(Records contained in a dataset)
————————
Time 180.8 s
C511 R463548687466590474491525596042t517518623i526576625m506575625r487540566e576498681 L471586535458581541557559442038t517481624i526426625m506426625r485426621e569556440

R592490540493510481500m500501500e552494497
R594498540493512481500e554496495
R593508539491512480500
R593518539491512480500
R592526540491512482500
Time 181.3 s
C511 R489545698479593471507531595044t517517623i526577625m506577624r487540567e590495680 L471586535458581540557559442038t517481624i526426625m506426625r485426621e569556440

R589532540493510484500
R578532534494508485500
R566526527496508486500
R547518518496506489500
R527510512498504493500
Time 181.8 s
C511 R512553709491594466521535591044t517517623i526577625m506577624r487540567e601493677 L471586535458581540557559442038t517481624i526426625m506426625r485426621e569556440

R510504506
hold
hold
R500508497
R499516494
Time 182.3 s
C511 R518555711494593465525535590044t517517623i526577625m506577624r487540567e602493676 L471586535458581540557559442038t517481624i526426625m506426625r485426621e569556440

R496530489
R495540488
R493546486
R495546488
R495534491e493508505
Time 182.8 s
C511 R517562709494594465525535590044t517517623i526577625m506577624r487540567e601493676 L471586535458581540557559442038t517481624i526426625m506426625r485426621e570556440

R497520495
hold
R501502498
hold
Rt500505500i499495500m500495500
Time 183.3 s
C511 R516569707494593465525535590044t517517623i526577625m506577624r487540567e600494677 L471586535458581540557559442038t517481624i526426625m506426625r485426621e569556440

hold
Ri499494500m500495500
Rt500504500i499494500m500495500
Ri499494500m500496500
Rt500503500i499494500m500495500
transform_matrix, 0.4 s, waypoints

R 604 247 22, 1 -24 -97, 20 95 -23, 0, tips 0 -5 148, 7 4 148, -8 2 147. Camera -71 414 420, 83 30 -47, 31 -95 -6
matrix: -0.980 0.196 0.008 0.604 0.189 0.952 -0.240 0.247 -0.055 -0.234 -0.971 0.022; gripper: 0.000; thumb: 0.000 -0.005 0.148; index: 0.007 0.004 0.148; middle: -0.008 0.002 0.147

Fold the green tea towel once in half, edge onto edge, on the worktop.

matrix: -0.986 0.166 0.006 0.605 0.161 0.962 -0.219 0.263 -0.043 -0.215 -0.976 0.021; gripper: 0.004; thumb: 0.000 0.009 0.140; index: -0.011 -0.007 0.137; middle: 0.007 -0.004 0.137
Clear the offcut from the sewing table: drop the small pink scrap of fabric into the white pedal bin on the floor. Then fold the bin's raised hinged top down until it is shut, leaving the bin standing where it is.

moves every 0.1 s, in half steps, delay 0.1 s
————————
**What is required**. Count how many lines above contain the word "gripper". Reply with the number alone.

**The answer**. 2